The above model implicitly assumes that all of the "factors" (the hidden variables) are from normal distributions with the same variance. We can relax these assumptions and use a more general probabilistic model.
Here each of the factors is assumed to be drawn from a distribution with more general priors {$ p_u \sim N(\mu, \Sigma) $} {$ q_i \sim N(\gamma, \Gamma) $} The ratings are assumed to come from: {$r_{ui} \sim N(p_u q_i^T, \epsilon) $}
But we won't go into detail on this.
They also extend the matrix factorization method to do a locally weighted method, in which, rather than summing over all ratings (with equal weightings), they use a similarity-weighted reconstruction error:
{$\sum_{(u,i) \in K} [s_{ij} (r_{ui} - p_uq_i^T)^2 + \lambda(|p_u|^2 + |q_i|^2) ]$}
and we can further restrict the summation to only be over close neighbors.
Non-Negative Matrix Factorization (NNMF)
They also further regularize by forcing the elements of {$P$} and {$Q$} to be non-negative.

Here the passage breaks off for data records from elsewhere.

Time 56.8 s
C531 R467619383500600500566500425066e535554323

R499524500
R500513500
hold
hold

This yields a special case of the popular "Non-Negative Matrix Factorization (NNMF)" method.
NNMF is a similar matrix factorization, {$ \hat{R} = PQ^T$} again keeping {$k$} components, but now requiring all of the entries of {$P$} and {$Q$} to be non-negative. (This works for ratings, since every element of {$R$} will be non-negative.} This will (again) mean that the {$Q$} are not orthogonal; SVD won't help, but we can still solve this using alternating gradient descent: Find {$P$} given {$Q$}, find {$Q$} given {$P$}, repeat.
Questions
How to handle out-of-sample users?
- Treat each person as a vector of movies.

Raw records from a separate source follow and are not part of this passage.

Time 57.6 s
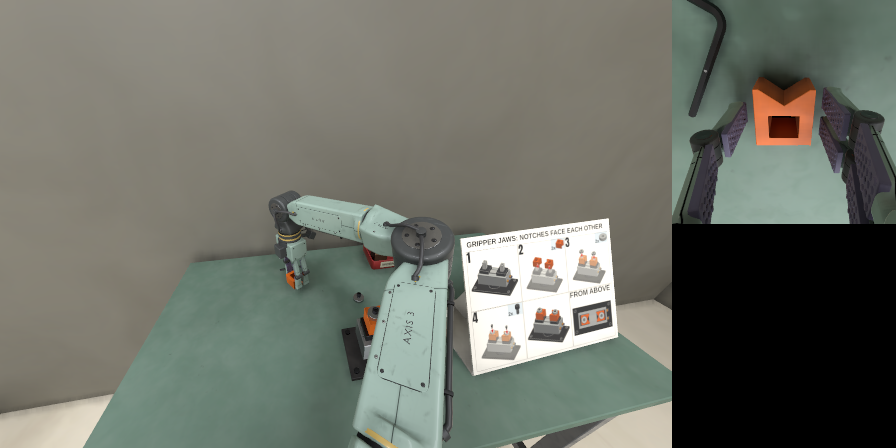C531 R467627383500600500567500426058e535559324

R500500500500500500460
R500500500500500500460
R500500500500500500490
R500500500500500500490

- e.g. work with {$R^TR$}, which is movie by movie (so data is summed over people)
- could use demographics, if you had them
How to handle out-of-sample movies?
- Use features of the movie (e.g. actor, director, words in the title, ...)

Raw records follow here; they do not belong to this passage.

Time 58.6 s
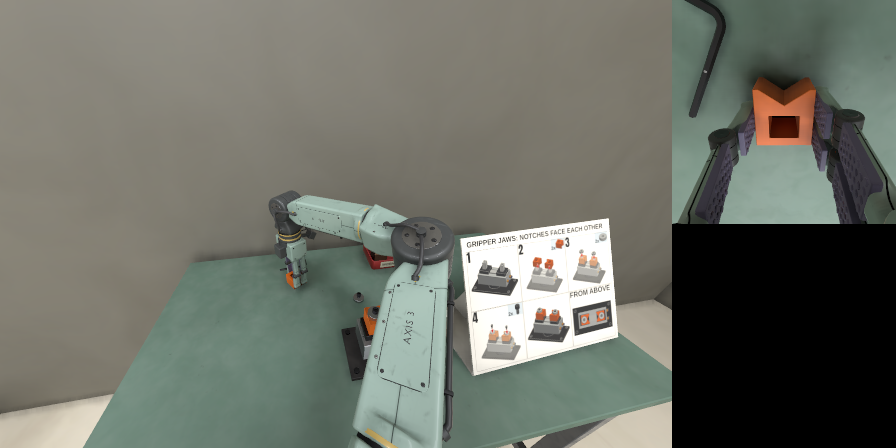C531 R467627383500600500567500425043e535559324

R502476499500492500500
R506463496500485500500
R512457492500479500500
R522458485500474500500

To do better, find more features!
Features
- For each movie: how many people rated it
- For each person: how many movies they rated
- For each person: the (normalized) vector of which movies they rated
If one had it, use which movies people rented -- or even looked at and decided not to rent.
Normalize for the date of a rating
- Ratings tend to go down as movies have been out longer.
- Some users have a "drift" in their average rating.
Privacy
Researchers could identify individual users by matching the data sets with film ratings on the Internet Movie Database. Netflix canceled a follow-up competition after a lawsuit over privacy.